"""Logging, metrics, and numerical-safety helpers for torchwm."""
from __future__ import annotations
import functools
import importlib
import importlib.util
import json
import logging
import os
import time
from collections.abc import Mapping
from typing import Any, Generator, Optional
import torch
_PACKAGE_LOGGER_NAME = "world_models"
[docs]
def get_package_logger(name: str | None = None) -> logging.Logger:
"""Return a logger under the ``world_models`` package namespace."""
if not name:
return logging.getLogger(_PACKAGE_LOGGER_NAME)
if name == _PACKAGE_LOGGER_NAME or name.startswith(f"{_PACKAGE_LOGGER_NAME}."):
return logging.getLogger(name)
return logging.getLogger(f"{_PACKAGE_LOGGER_NAME}.{name}")
[docs]
def setup_logging(
name: str = _PACKAGE_LOGGER_NAME,
level: str | int = "INFO",
log_file: Optional[str] = None,
fmt: str = "%(asctime)s - %(name)s - %(levelname)s - %(message)s",
) -> logging.Logger:
"""Set up structured package logging with optional file output.
Args:
name: Logger name to configure. Defaults to the package logger.
level: Logging level name or numeric value.
log_file: Optional file path for a file handler.
fmt: ``logging.Formatter`` format string.
"""
logger = get_package_logger(name)
resolved_level = (
logging.getLevelName(level.upper()) if isinstance(level, str) else level
)
if isinstance(resolved_level, str):
raise ValueError(f"Unknown logging level: {level}")
logger.setLevel(resolved_level)
logger.propagate = False
for handler in logger.handlers[:]:
logger.removeHandler(handler)
formatter = logging.Formatter(fmt)
console_handler = logging.StreamHandler()

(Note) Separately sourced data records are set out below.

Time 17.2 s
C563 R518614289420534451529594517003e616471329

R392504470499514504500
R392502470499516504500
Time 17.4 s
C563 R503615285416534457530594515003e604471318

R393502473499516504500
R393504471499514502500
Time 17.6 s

console_handler.setFormatter(formatter)
logger.addHandler(console_handler)
if log_file:
directory = os.path.dirname(log_file)
if directory:
os.makedirs(directory, exist_ok=True)
file_handler = logging.FileHandler(log_file)
file_handler.setFormatter(formatter)
logger.addHandler(file_handler)
return logger
def _to_scalar(value: Any) -> Any:
"""Convert tensors/numpy scalars to JSON-serializable scalar values."""

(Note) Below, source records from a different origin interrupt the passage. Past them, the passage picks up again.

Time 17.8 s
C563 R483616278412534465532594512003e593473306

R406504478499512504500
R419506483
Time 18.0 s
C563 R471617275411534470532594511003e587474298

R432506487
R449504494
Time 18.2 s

if isinstance(value, torch.Tensor):
if value.numel() == 1:
return value.detach().item()
return value.detach().cpu().tolist()
if hasattr(value, "item"):
return value.item()
return value
def _load_summary_writer() -> Any | None:
"""Return a TensorBoard SummaryWriter class when an implementation exists."""
if importlib.util.find_spec("torch.utils.tensorboard") is not None:
tensorboard_module = importlib.import_module("torch.utils.tensorboard")

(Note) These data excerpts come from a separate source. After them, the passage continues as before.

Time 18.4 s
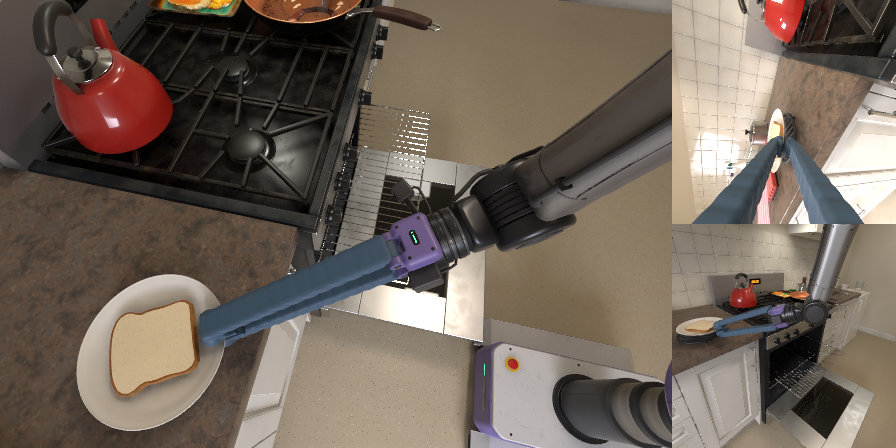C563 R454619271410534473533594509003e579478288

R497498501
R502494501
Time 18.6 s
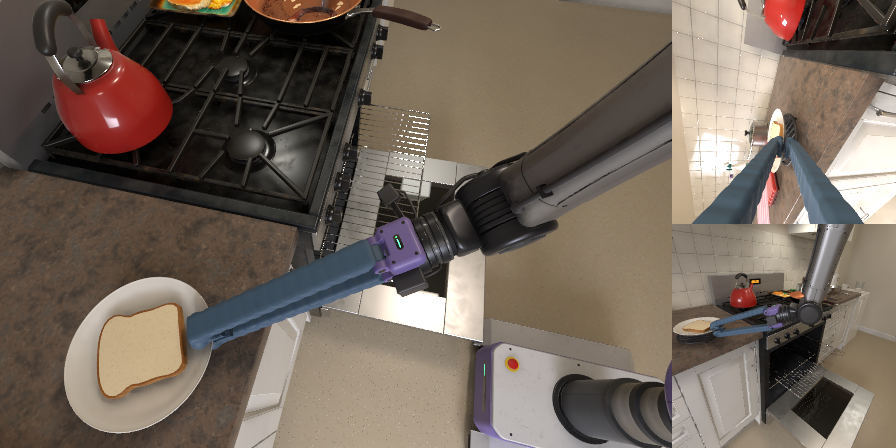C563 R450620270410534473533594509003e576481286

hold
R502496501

return tensorboard_module.SummaryWriter
if importlib.util.find_spec("tensorboardX") is not None:
tensorboardx_module = importlib.import_module("tensorboardX")
return tensorboardx_module.SummaryWriter
return None
def _prepare_tensorboard_video(video: Any) -> torch.Tensor:
"""Convert a video to TensorBoard's ``(N, T, C, H, W)`` layout."""
video_tensor = video if isinstance(video, torch.Tensor) else torch.as_tensor(video)
video_tensor = video_tensor.detach().cpu()
if video_tensor.ndim == 4:
video_tensor = video_tensor.unsqueeze(0)
if video_tensor.ndim != 5:
raise ValueError(
"TensorBoard videos must have shape (T,H,W,C), (T,C,H,W), "
"(N,T,H,W,C), or (N,T,C,H,W)."
)
if video_tensor.shape[-1] in (1, 3, 4):
video_tensor = video_tensor.permute(0, 1, 4, 2, 3)
if video_tensor.dtype == torch.uint8:
video_tensor = video_tensor.to(torch.float32) / 255.0
else:
video_tensor = video_tensor.to(torch.float32)
return torch.clamp(video_tensor, 0.0, 1.0)
[docs]
class MetricsLogger:
"""Fan-out metric logger for console, JSONL, TensorBoard, and W&B.
JSONL output is enabled by default because it is dependency-free and easy to
reload for offline plots. TensorBoard and W&B are optional and activated only
when requested and available/configured.
"""
def __init__(
self,
log_dir: str,
*,
logger: logging.Logger | None = None,
enable_console: bool = True,
enable_jsonl: bool = True,
jsonl_filename: str = "metrics.jsonl",
enable_tensorboard: bool = False,
enable_wandb: bool = False,
wandb_api_key: str = "",
wandb_project: str = "torchwm",
wandb_entity: str = "",
run_name: str | None = None,
) -> None:
self.log_dir = log_dir
self.logger = logger or get_package_logger("metrics")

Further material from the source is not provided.